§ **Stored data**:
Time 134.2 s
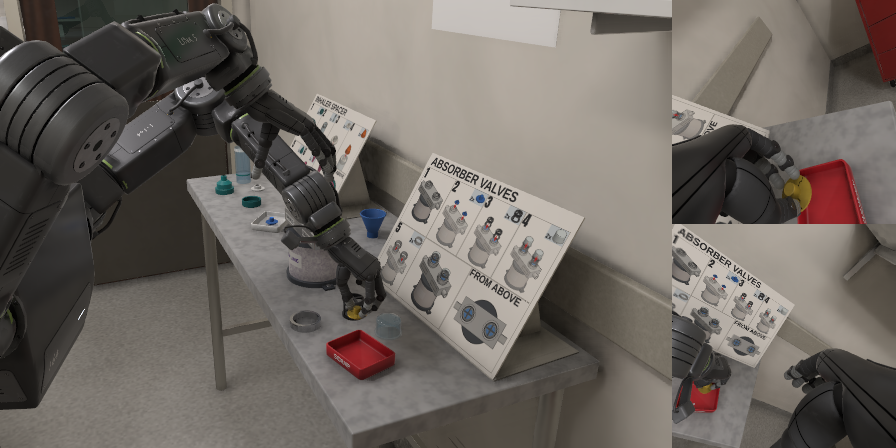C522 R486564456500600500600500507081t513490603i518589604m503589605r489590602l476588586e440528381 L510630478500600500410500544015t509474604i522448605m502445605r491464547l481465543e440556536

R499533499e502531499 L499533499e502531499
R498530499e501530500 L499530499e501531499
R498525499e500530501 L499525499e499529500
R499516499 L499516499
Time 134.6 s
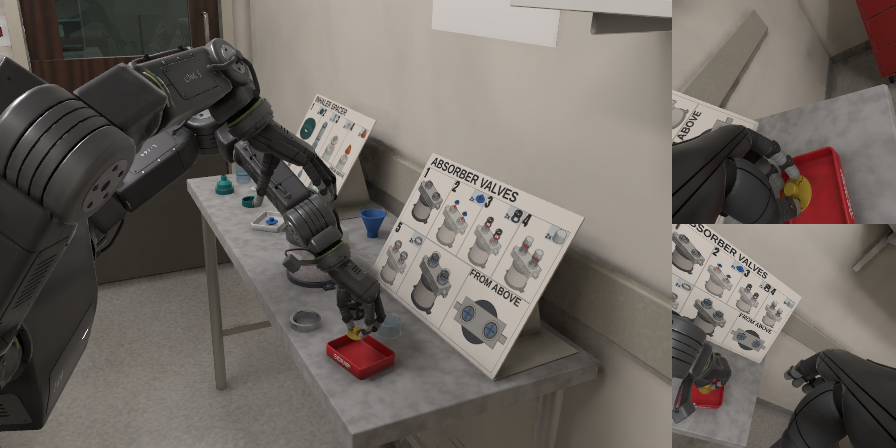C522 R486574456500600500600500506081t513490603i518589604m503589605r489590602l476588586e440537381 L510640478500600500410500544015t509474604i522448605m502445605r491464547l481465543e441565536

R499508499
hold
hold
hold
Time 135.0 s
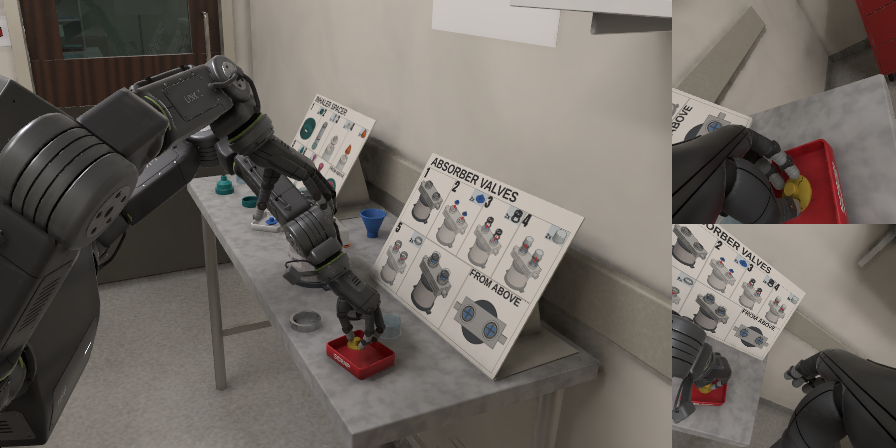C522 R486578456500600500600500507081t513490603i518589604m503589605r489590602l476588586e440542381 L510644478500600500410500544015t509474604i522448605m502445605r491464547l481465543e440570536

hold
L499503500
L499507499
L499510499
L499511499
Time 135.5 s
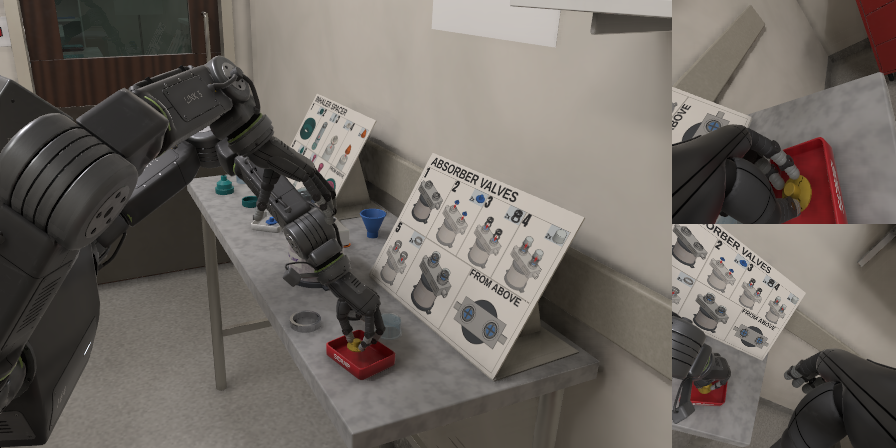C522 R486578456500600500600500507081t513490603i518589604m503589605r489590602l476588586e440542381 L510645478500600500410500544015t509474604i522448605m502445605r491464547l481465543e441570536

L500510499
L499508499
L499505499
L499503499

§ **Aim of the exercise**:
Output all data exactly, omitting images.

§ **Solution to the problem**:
Time 134.2 s
C522 R486564456500600500600500507081t513490603i518589604m503589605r489590602l476588586e440528381 L510630478500600500410500544015t509474604i522448605m502445605r491464547l481465543e440556536

R499533499e502531499 L499533499e502531499
R498530499e501530500 L499530499e501531499
R498525499e500530501 L499525499e499529500
R499516499 L499516499
Time 134.6 s
C522 R486574456500600500600500506081t513490603i518589604m503589605r489590602l476588586e440537381 L510640478500600500410500544015t509474604i522448605m502445605r491464547l481465543e441565536

R499508499
hold
hold
hold
Time 135.0 s
C522 R486578456500600500600500507081t513490603i518589604m503589605r489590602l476588586e440542381 L510644478500600500410500544015t509474604i522448605m502445605r491464547l481465543e440570536

hold
L499503500
L499507499
L499510499
L499511499
Time 135.5 s
C522 R486578456500600500600500507081t513490603i518589604m503589605r489590602l476588586e440542381 L510645478500600500410500544015t509474604i522448605m502445605r491464547l481465543e441570536

L500510499
L499508499
L499505499
L499503499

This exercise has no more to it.